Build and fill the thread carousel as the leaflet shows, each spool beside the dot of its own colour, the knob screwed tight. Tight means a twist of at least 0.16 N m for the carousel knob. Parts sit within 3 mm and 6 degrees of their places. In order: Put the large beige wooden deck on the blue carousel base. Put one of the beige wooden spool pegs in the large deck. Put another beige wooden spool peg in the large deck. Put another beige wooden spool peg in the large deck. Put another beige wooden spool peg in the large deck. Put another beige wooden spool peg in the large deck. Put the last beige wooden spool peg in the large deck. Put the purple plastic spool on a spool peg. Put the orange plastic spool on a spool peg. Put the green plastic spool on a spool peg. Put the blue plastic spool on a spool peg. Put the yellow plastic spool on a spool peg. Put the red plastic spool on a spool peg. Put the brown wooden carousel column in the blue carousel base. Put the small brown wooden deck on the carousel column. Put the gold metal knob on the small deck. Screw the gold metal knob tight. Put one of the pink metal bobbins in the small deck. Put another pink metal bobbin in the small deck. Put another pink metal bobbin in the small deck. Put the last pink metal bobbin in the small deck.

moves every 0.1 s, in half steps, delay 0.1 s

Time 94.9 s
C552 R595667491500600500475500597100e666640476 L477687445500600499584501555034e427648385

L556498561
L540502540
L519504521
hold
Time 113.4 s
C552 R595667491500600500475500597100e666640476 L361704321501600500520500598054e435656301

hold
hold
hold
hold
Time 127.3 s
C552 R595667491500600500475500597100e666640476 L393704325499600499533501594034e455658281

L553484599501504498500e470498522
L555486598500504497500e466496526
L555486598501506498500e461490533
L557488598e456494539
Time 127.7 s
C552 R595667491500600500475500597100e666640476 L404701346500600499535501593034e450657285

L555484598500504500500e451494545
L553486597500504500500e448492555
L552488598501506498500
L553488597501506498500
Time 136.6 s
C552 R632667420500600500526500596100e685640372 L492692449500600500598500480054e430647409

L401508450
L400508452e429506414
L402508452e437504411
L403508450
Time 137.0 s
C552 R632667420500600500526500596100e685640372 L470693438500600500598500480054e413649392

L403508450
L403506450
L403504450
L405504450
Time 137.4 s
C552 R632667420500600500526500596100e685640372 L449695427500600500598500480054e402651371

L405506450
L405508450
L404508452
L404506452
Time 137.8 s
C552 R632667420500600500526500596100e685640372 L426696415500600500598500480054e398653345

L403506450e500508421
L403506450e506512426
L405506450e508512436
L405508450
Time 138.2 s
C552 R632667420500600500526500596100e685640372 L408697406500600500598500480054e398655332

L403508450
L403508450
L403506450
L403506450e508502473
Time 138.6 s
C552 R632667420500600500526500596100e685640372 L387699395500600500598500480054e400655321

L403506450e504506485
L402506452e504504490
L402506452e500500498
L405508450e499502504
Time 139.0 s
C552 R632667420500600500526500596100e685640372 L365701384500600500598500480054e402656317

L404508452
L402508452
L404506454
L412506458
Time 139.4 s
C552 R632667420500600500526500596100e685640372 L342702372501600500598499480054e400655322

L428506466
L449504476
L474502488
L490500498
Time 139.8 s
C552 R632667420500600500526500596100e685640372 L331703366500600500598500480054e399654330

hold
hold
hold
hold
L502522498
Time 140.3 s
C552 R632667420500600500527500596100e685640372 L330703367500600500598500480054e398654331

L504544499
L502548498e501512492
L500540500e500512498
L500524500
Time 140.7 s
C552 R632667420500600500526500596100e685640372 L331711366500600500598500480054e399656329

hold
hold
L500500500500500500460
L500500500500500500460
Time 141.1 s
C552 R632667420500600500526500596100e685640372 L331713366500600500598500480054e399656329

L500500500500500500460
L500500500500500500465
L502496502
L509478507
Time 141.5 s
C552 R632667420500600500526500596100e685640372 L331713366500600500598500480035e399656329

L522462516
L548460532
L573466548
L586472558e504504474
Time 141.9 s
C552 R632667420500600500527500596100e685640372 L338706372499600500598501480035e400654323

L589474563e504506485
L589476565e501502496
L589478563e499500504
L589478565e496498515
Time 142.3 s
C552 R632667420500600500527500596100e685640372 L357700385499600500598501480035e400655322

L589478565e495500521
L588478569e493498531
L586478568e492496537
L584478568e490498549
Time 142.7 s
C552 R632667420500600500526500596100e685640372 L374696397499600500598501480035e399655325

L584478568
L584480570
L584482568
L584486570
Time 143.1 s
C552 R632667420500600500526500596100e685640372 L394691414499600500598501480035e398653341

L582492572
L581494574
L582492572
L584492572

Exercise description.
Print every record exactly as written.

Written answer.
Build and fill the thread carousel as the leaflet shows, each spool beside the dot of its own colour, the knob screwed tight. Tight means a twist of at least 0.16 N m for the carousel knob. Parts sit within 3 mm and 6 degrees of their places. In order: Put the large beige wooden deck on the blue carousel base. Put one of the beige wooden spool pegs in the large deck. Put another beige wooden spool peg in the large deck. Put another beige wooden spool peg in the large deck. Put another beige wooden spool peg in the large deck. Put another beige wooden spool peg in the large deck. Put the last beige wooden spool peg in the large deck. Put the purple plastic spool on a spool peg. Put the orange plastic spool on a spool peg. Put the green plastic spool on a spool peg. Put the blue plastic spool on a spool peg. Put the yellow plastic spool on a spool peg. Put the red plastic spool on a spool peg. Put the brown wooden carousel column in the blue carousel base. Put the small brown wooden deck on the carousel column. Put the gold metal knob on the small deck. Screw the gold metal knob tight. Put one of the pink metal bobbins in the small deck. Put another pink metal bobbin in the small deck. Put another pink metal bobbin in the small deck. Put the last pink metal bobbin in the small deck.

moves every 0.1 s, in half steps, delay 0.1 s

Time 94.9 s
C552 R595667491500600500475500597100e666640476 L477687445500600499584501555034e427648385

L556498561
L540502540
L519504521
hold
Time 113.4 s
C552 R595667491500600500475500597100e666640476 L361704321501600500520500598054e435656301

hold
hold
hold
hold
Time 127.3 s
C552 R595667491500600500475500597100e666640476 L393704325499600499533501594034e455658281

L553484599501504498500e470498522
L555486598500504497500e466496526
L555486598501506498500e461490533
L557488598e456494539
Time 127.7 s
C552 R595667491500600500475500597100e666640476 L404701346500600499535501593034e450657285

L555484598500504500500e451494545
L553486597500504500500e448492555
L552488598501506498500
L553488597501506498500
Time 136.6 s
C552 R632667420500600500526500596100e685640372 L492692449500600500598500480054e430647409

L401508450
L400508452e429506414
L402508452e437504411
L403508450
Time 137.0 s
C552 R632667420500600500526500596100e685640372 L470693438500600500598500480054e413649392

L403508450
L403506450
L403504450
L405504450
Time 137.4 s
C552 R632667420500600500526500596100e685640372 L449695427500600500598500480054e402651371

L405506450
L405508450
L404508452
L404506452
Time 137.8 s
C552 R632667420500600500526500596100e685640372 L426696415500600500598500480054e398653345

L403506450e500508421
L403506450e506512426
L405506450e508512436
L405508450
Time 138.2 s
C552 R632667420500600500526500596100e685640372 L408697406500600500598500480054e398655332

L403508450
L403508450
L403506450
L403506450e508502473
Time 138.6 s
C552 R632667420500600500526500596100e685640372 L387699395500600500598500480054e400655321

L403506450e504506485
L402506452e504504490
L402506452e500500498
L405508450e499502504
Time 139.0 s
C552 R632667420500600500526500596100e685640372 L365701384500600500598500480054e402656317

L404508452
L402508452
L404506454
L412506458
Time 139.4 s
C552 R632667420500600500526500596100e685640372 L342702372501600500598499480054e400655322

L428506466
L449504476
L474502488
L490500498
Time 139.8 s
C552 R632667420500600500526500596100e685640372 L331703366500600500598500480054e399654330

hold
hold
hold
hold
L502522498
Time 140.3 s
C552 R632667420500600500527500596100e685640372 L330703367500600500598500480054e398654331

L504544499
L502548498e501512492
L500540500e500512498
L500524500
Time 140.7 s
C552 R632667420500600500526500596100e685640372 L331711366500600500598500480054e399656329

hold
hold
L500500500500500500460
L500500500500500500460
Time 141.1 s
C552 R632667420500600500526500596100e685640372 L331713366500600500598500480054e399656329

L500500500500500500460
L500500500500500500465
L502496502
L509478507
Time 141.5 s
C552 R632667420500600500526500596100e685640372 L331713366500600500598500480035e399656329

L522462516
L548460532
L573466548
L586472558e504504474
Time 141.9 s
C552 R632667420500600500527500596100e685640372 L338706372499600500598501480035e400654323

L589474563e504506485
L589476565e501502496
L589478563e499500504
L589478565e496498515
Time 142.3 s
C552 R632667420500600500527500596100e685640372 L357700385499600500598501480035e400655322

L589478565e495500521
L588478569e493498531
L586478568e492496537
L584478568e490498549
Time 142.7 s
C552 R632667420500600500526500596100e685640372 L374696397499600500598501480035e399655325

L584478568
L584480570
L584482568
L584486570
Time 143.1 s
C552 R632667420500600500526500596100e685640372 L394691414499600500598501480035e398653341

L582492572
L581494574
L582492572
L584492572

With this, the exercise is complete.